Editorial: The Gold Standard and the Workers

In the formation of the National Government its partisans gave such a gloomy picture of the financial condition of the country that foreign holders of English securities got the wind up and increased their selling. As so much English money is tied up in foreign investments not easily realisable (particularly in Germany), the drawing of gold from the Bank of England to meet the situation increased. This gave the industrialists their opportunity, and on Monday, September 21st, vivid placards announced that the free export of gold had been suspended. This represents a victory of the industrialist section of the capitalists over the banking section, and it is curious to notice that preparations for abandoning the gold standard had already been prepared several days before.

The comments of the Daily Herald for September 21st are fitting expressions for the mouthpiece of the industrialists. In the Editorial they make the following statement :

“Not only during the War, but for seven years after the War, we were off the gold standard, and the pound was at a discount against the dollar.
There were no disastrous consequences. We were, indeed, far more prosperous then than now. And it was in very large measure the forcing of the pound back to parity that crippled our export trade and created the heavy problem of unemployment.”

Thus does the Daily Herald help to hoodwink the workers by blaming economic troubles upon gold. The “prosperity” of the early post-war period is apparent from the following unemployment figures, 1921 to 1925 :—

1921 June 2,439,000*
Decenber 1,885,000
1922 June 1,468,000
December 1,382,000
1923 June 1,223,000.
Decenber 1,286,000
1924 June 1,009,000
Decenber 1,286,000
1924 June 1,009,000
December 1,274,000
1925 June 1,304,000
December 1,102,000

*Coal stoppage in progress,
(p. 131, “Post-War Banking Policy,”Reginald McKenna.)

The City Editor of the Daily Herald, under the heading, “More Reforms,” makes remarks that show how their real concern is for the investors :—

“Now let us turn for a moment from contemplation of the Stock Exchange as a factor in an absorbing international situation, to consider how this re-opening on Saturday will affect the ordinary British investor.
It gives him an advantage in that he can buy and sell shares on six days of the week instead of five.
(….)
It is but one reform out of many which must be accomplished betore the Stock Exchange can really claim to provide an adequate service for the ordinary investor, or can take the place it should in national life as a great institution, assisting sound industrial enterprises to obtain capital and to develop along lines which will improve our trade and set to work the millions of unemployed who can find no demand for their services.”

The above “Reform” is surely a treasure, and the workers who have received wage cuts and those who will be thrown out by the economy programme agreed to by the Labour Cabinet, backed by the Herald, will know what to do with their surplus cash !

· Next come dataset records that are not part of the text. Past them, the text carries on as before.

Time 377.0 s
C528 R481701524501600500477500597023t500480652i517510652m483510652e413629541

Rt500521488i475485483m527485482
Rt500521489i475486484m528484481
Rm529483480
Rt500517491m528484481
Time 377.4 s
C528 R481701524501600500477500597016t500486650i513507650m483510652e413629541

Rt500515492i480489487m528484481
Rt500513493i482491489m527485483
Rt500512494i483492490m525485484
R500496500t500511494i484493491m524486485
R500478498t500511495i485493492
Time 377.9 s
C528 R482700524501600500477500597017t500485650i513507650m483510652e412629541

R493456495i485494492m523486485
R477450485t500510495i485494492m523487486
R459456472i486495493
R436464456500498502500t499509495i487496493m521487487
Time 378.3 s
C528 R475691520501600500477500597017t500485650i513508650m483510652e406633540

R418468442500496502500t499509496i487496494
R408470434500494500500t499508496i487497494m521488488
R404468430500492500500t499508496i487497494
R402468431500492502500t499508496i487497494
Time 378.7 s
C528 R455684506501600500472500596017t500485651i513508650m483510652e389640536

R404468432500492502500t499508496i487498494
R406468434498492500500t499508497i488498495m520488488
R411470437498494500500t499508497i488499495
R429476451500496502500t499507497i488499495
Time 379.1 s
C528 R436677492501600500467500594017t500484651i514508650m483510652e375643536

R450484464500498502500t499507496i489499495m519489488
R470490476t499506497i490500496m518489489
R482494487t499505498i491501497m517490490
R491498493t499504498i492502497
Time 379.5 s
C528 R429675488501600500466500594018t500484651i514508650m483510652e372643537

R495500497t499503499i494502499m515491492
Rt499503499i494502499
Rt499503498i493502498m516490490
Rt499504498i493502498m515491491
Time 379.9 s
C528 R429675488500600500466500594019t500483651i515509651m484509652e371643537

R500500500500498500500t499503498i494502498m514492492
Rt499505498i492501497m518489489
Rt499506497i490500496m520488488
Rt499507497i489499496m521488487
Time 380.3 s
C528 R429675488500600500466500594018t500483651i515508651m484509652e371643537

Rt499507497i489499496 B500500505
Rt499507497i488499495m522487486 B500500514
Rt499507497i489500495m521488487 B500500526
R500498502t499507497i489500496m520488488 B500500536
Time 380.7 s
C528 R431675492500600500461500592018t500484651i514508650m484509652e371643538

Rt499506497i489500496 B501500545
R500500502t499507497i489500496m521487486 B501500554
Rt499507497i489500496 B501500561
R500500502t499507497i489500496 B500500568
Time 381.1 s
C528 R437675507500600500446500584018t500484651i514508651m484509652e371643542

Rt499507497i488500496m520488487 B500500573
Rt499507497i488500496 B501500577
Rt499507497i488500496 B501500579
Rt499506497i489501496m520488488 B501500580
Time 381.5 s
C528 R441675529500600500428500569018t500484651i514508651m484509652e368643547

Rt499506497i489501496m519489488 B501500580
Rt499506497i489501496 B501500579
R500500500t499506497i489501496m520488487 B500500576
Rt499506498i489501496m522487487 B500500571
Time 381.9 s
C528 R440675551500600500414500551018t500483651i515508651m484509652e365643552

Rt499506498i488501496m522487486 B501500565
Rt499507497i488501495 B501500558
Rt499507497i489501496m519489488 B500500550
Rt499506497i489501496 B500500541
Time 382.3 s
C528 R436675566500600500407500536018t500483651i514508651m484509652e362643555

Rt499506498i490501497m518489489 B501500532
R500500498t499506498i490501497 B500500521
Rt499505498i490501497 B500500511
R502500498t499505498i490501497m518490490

As we are preparing this issue for the press, we see that Mr. Henderson offered no opposition to the passage of the Gold Standard Bill and that there is a prospect of the Labour Party joining the National Government—possibly their hearts are aching for the lost prestige and positions,

However, to return to the Gold Standard. According to the Daily Express on Monday, September 21st,

“Nothing more heartening has happened for years.
(…)
The fact remains that at last we are rid of the gold standard—rid of it for good and all.
(…)
It is the end of the gold standard and the beginning oi real recovery.”

The Evening Standard for the same day echoes these sentiments :—

“We are now free of the yoke of France and America. We are not tied to an illusory symbol of wealth ; we stand firmly in the fundamental strength of our position as a great trading and manufacturing nation. And we look confidently to the future.
For what does this mean ? It means a decline in imports and a corresponding boom in the great exporting trades, such as cotton and iron and steel.”

When the workers commence to pay higher prices for food with lower wages, they will not share this view. For, like other attempted solutions for economic troubles, it is a move in favour of a section of the capitalists, leaving the workers where they were before—in a condition that is steadily worsening. Taking the situation at its best, according to the advocates of abandoning the Gold Standard, the increase in exports will be offset by an increase in the prices of imports and home products, thus leaving matters where they were, but re-shuffling the positions of commercial concerns.

It will be remembered by those who read it, that the Macmillan Report on Finance and Industry recommended raising prices approximately to the 1928 level as an alternative to the lowering of wages. Mr. Bevin, a member of the Committee, agreed with this policy.

The illusion that lack of gold has anything to do with the main problems is easily dispelled. America has nearly a thousand million pounds in gold in its reserves and is the great creditor nation, Yet America has been, and still is, suffering severly from economic crises, and has an unemployed army in the neighbourhood of ten millions. France has a gold reserve of nearly five hundred millions, a regular revenue, in gold or gold marks of 50 millions from Germany, and a flourishing export trade. Yet France is already in the midst of a crisis and has an unemployed army well over a million, and the numbers are rapidly growing.

These facts prove that a gold reserve is no guarantee of internal harmony or increasing employment for workers ; and that, with or without a gold reserve, on or off the Gold Standard, the workers are, in the long run, no better off.